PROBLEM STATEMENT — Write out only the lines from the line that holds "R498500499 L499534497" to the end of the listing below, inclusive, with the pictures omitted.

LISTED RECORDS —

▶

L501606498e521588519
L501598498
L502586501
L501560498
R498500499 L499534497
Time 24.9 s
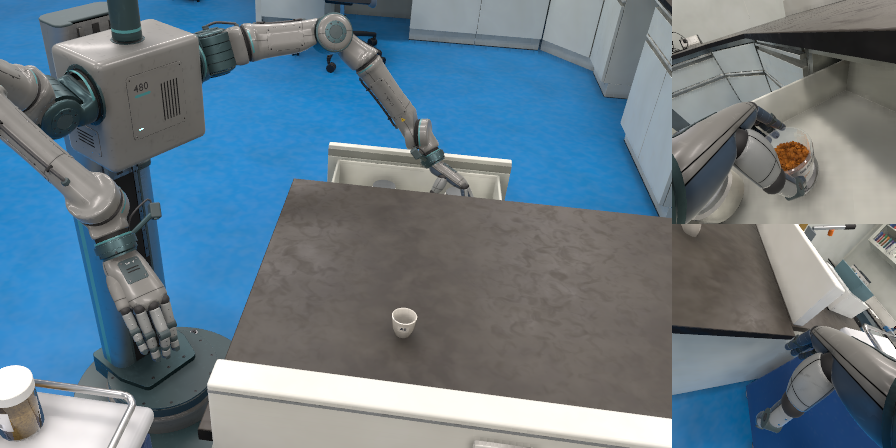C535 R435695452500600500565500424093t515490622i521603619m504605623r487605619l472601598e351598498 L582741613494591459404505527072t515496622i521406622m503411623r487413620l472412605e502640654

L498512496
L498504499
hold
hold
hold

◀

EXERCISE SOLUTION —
R498500499 L499534497
Time 24.9 s
C535 R435695452500600500565500424093t515490622i521603619m504605623r487605619l472601598e351598498 L582741613494591459404505527072t515496622i521406622m503411623r487413620l472412605e502640654

L498512496
L498504499
hold
hold
hold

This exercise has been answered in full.